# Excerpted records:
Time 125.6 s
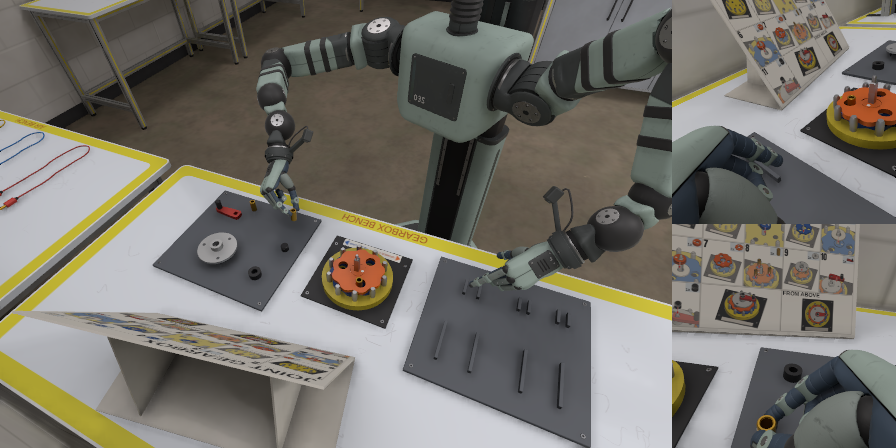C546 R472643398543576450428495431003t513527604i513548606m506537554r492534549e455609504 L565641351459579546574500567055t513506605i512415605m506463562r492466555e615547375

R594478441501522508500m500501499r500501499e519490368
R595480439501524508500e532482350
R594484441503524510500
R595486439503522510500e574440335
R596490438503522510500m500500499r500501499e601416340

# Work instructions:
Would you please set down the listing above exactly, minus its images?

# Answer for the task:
Time 125.6 s
C546 R472643398543576450428495431003t513527604i513548606m506537554r492534549e455609504 L565641351459579546574500567055t513506605i512415605m506463562r492466555e615547375

R594478441501522508500m500501499r500501499e519490368
R595480439501524508500e532482350
R594484441503524510500
R595486439503522510500e574440335
R596490438503522510500m500500499r500501499e601416340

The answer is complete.